(commons-lang) branch master updated: Fold supplementary code points in CharSequenceUtils.regionMatches (#1725)

ggregory Wed, 24 Jun 2026 04:52:58 -0700

This is an automated email from the ASF dual-hosted git repository.

garydgregory pushed a commit to branch master
in repository https://gitbox.apache.org/repos/asf/commons-lang.git



The following commit(s) were added to refs/heads/master by this push:
     new 6334440d5 Fold supplementary code points in 
CharSequenceUtils.regionMatches (#1725)
6334440d5 is described below

commit 6334440d5a61fdee73c8c7dd947f7adb6fa31331
Author: alhuda <[email protected]>
AuthorDate: Wed Jun 24 17:22:42 2026 +0530

    Fold supplementary code points in CharSequenceUtils.regionMatches (#1725)
    
    * fold supplementary code points in CharSequenceUtils.regionMatches
    
    * move supplementary case-fold cases to a non-String regionMatches test
    
    String.regionMatches folds a supplementary code point at the code point
    level only from Java 9 onward, so the shared String-parity rows in
    TEST_DATA returned false on Java 8 and broke the build there.

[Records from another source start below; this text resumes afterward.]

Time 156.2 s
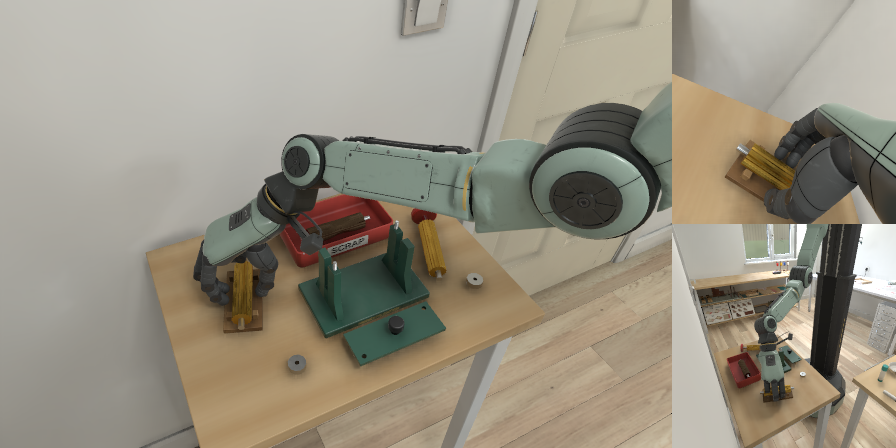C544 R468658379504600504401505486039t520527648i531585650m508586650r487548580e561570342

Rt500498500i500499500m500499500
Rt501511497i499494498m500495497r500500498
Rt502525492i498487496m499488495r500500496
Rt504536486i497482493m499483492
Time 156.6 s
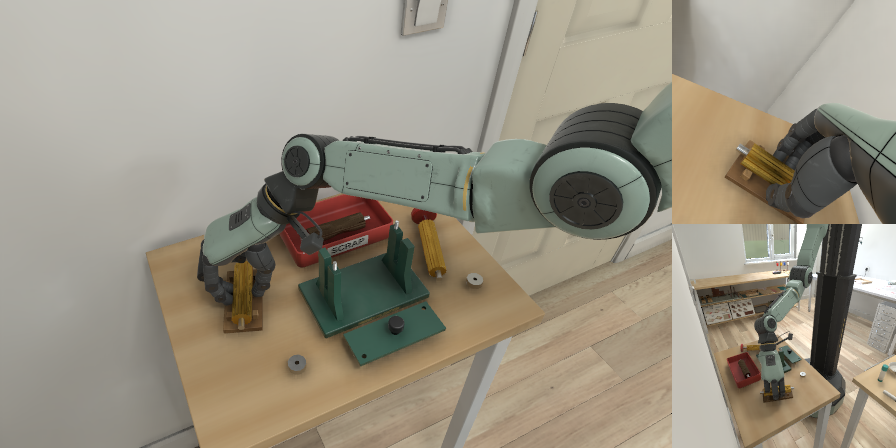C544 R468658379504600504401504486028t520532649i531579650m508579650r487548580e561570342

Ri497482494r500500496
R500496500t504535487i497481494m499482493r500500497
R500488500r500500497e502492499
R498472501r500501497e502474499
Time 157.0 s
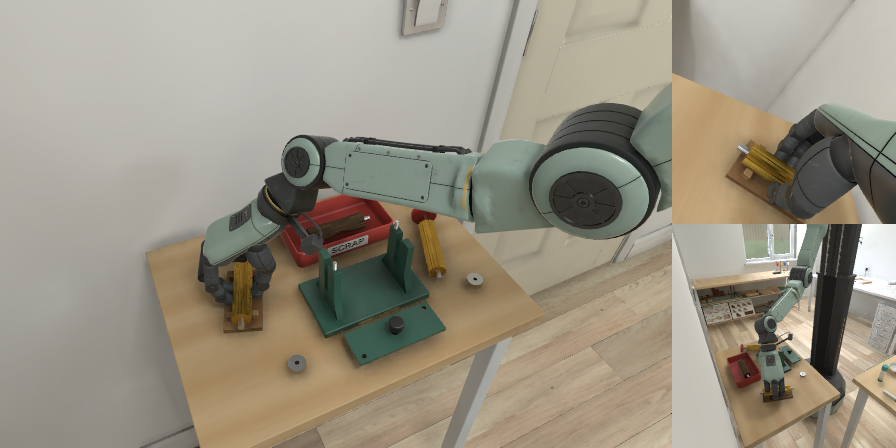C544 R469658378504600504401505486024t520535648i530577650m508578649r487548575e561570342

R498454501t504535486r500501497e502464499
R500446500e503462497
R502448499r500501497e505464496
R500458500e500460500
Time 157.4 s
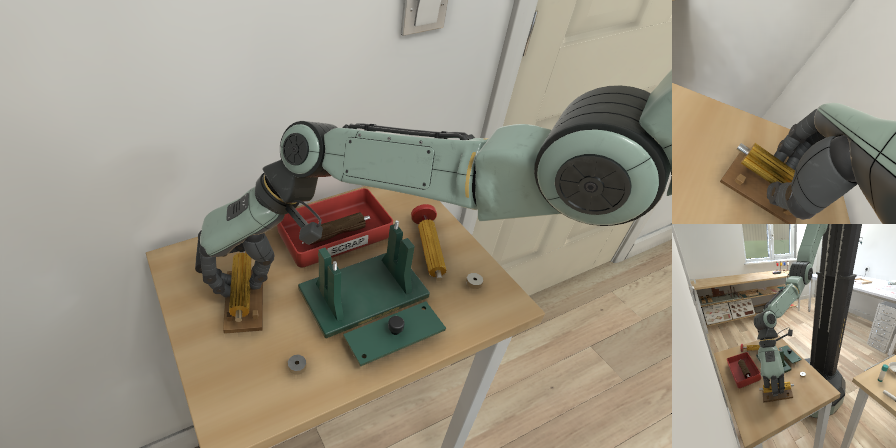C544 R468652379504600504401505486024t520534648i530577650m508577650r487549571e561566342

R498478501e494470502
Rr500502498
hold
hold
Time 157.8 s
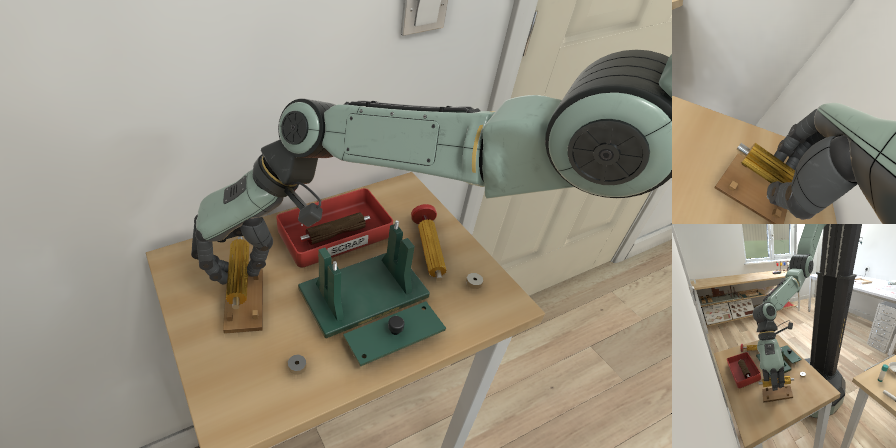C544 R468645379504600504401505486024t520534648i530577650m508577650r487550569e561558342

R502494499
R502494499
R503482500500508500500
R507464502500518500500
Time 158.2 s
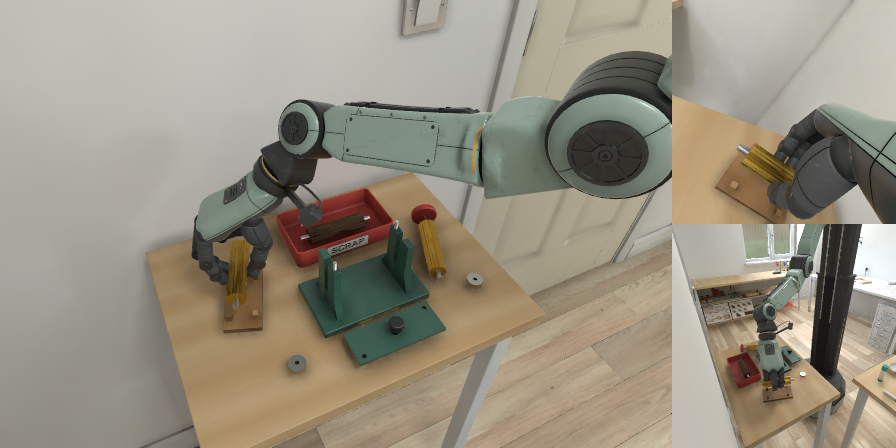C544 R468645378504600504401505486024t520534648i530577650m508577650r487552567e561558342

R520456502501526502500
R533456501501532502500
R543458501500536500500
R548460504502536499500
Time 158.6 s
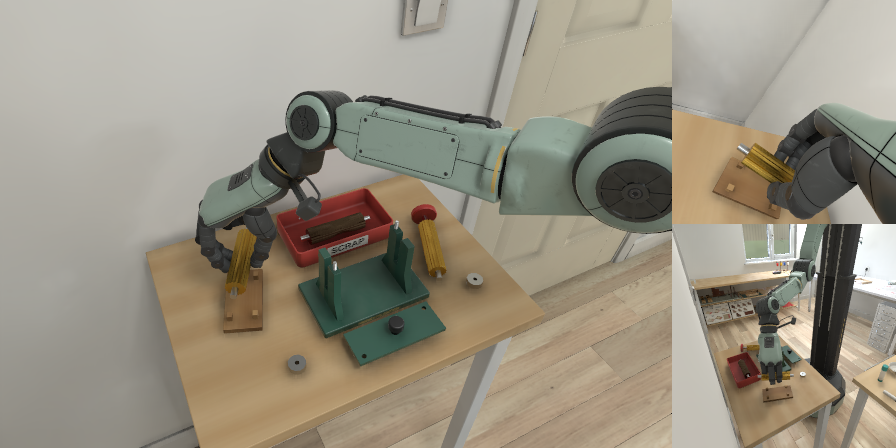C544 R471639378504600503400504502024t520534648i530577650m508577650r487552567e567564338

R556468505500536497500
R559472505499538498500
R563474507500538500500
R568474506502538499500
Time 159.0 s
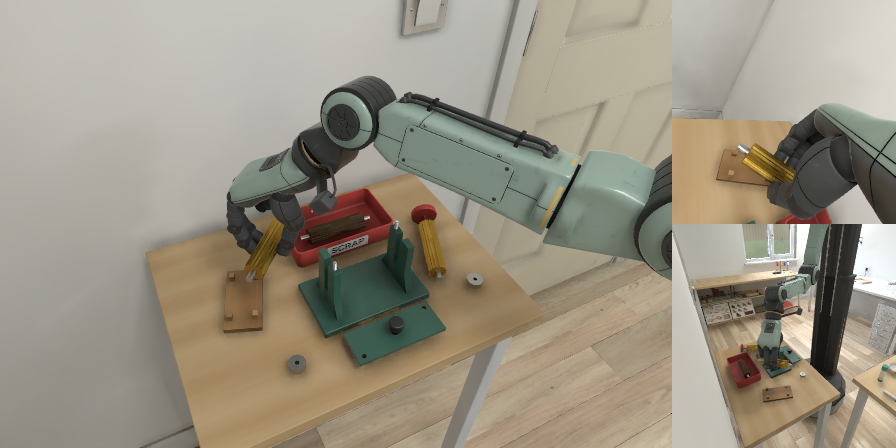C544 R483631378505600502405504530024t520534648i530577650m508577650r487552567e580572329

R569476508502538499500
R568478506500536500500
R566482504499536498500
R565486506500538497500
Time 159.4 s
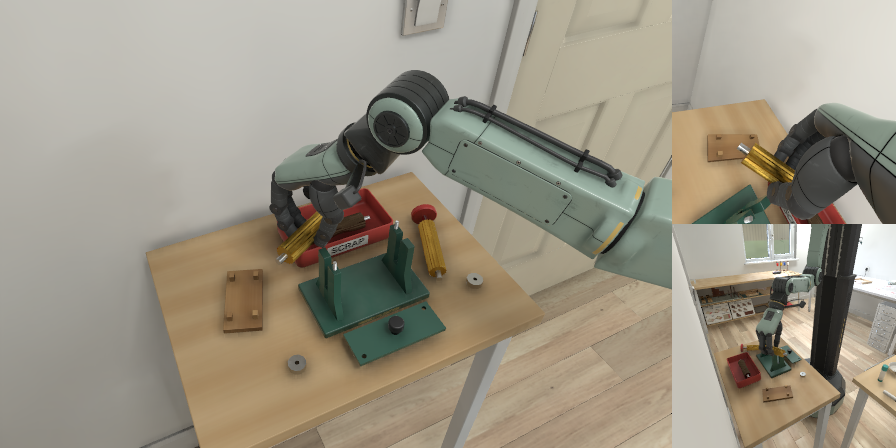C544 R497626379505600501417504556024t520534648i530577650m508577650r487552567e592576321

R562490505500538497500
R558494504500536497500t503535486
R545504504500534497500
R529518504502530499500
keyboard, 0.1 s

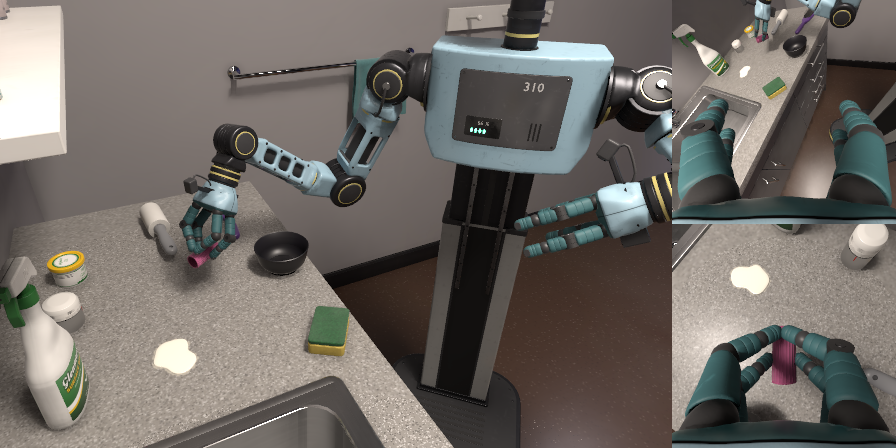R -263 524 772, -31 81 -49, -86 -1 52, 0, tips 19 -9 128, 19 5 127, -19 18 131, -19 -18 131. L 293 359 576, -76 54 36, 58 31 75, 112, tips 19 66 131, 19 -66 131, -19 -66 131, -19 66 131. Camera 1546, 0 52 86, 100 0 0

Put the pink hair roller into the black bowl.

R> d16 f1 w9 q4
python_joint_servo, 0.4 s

The green
    non-String path that this change fixes is JDK independent, so move those
    cases into a dedicated testRegionMatchesSupplementaryCaseFold and keep
    TEST_DATA on the BMP inputs that match String on every supported JDK.
    
    * Match running JDK String for surrogate-pair case folding in regionMatches
    
    Gate the supplementary code point fold on SystemUtils.IS_JAVA_1_8 so the
    non-String path reproduces String#regionMatches on the running JDK: Java 9+
    folds the whole code point, Java 8 stays char-by-char. The test now checks
    String, StringBuilder, StringBuffer and CharBuffer all agree with String
    rather than asserting a fixed result that only holds on Java 9+.
    
    * Probe String behaviour instead of JDK version for surrogate case folding 
in regionMatches
---
 .../apache/commons/lang3/CharSequenceUtils.java    | 75 ++++++++++++++++++----
 .../commons/lang3/CharSequenceUtilsTest.java       | 28 ++++++++
 2 files changed, 92 insertions(+), 11 deletions(-)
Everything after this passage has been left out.